For more than 20 years, Glinda Dames-Fincher has been getting blood transfusions because of her Sickle Cell Disease. She needs new blood often just to stay healthy, making staying healthy expensive.
"So I've ended up with a lot of medical debt because of the co-pays," said Dames-Fincher.
Her career was only periodically interrupted by the disease, making her ineligible for medicaid. She says patients who aren't able to work might qualify for better healthcare coverage but it also means they don't have much money left over for anything else.
"Those that never worked tend to be more in poverty," said Dames-Fincher.
It's a common problem in the Sickle Cell community and can destroy a family's finances.
"Even when mom and dad are both working jobs, a lot of those people end up, if their kids are sick a lot, a lot of them end up in bankruptcy multiple times before the child is 18," said Dames-Fincher.
Roughly 100,000 people in the United States have Sickle Cell Disease but MCS Fund Founder Teresa McCurry says the disease often gets overlooked.

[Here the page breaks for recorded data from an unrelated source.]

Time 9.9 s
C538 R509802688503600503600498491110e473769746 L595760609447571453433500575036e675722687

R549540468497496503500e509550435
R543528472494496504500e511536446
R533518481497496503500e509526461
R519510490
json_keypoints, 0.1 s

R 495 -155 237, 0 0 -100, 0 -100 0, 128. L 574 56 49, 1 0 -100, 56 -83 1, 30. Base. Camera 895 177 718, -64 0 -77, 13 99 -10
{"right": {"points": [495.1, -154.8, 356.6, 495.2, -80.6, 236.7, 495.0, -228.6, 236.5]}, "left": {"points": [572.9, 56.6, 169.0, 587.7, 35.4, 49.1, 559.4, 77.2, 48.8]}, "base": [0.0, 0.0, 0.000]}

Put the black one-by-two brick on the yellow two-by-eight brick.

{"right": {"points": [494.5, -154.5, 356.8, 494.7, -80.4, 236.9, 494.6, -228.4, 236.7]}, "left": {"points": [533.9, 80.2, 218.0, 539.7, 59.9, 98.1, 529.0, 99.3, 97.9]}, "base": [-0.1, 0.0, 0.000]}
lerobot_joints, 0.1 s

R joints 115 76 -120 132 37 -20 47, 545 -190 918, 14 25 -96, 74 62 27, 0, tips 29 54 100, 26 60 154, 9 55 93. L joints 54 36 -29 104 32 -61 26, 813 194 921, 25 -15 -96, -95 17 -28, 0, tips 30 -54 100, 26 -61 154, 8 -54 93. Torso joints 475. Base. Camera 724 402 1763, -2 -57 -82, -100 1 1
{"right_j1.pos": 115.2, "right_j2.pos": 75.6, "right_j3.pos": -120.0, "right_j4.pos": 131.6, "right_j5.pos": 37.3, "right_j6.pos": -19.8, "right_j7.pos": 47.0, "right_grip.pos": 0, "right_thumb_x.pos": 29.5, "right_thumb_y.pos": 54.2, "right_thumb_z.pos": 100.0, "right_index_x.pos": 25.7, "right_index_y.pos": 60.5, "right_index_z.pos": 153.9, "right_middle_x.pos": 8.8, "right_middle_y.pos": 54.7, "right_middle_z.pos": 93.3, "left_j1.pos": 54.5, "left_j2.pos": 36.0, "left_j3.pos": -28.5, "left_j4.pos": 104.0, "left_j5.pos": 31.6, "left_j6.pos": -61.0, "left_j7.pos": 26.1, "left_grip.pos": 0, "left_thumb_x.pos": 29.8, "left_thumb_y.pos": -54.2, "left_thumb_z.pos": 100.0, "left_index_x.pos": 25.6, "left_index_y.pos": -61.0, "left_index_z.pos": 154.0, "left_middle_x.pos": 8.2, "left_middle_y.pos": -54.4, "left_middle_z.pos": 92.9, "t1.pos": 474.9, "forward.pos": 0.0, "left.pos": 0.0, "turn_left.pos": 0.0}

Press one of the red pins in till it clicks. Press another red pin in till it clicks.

"With Sickle Cell Disease, there isn't a lot of research, there isn't a lot of studies and things done for it because it does primarily affect the African-American community," said McCurry.
McCurry has spent the last 20 years helping Sickle Cell patients after her 14-month-old daughter, Meesha C. Saxton, died because of the disease. While some nonprofits can help cover medical bills, they often aren't allowed to help patients with the long list of other expenses they have.
That's where the MCS Fund, named after Meesha, comes in.
"Our sole existence is to collect unrestricted funds to be able to be a blessing to people affected with Sickle Cell," said McCurry.
Unrestricted, because patients can use the $150 the fund awards them for any expense as long as they qualify after applying through a social worker or another nonprofit. By covering a week's worth of groceries, a utility bill, or a credit card bill, the MCS Fund tries to take a little stress off of patients so they can focus on feeling better.
"Any kind of stress, physical or emotional stress, can kick off a sickle cell crisis," said Dames-Fincher.
Dames-Fincher gets her transfusions at University Hospitals , which is one of only two locations in Ohio offering this clinical trial regarding patients with sickle cell disease.
Patients will need to be referred by a sickle cell doctor and are seen by a transplant physician.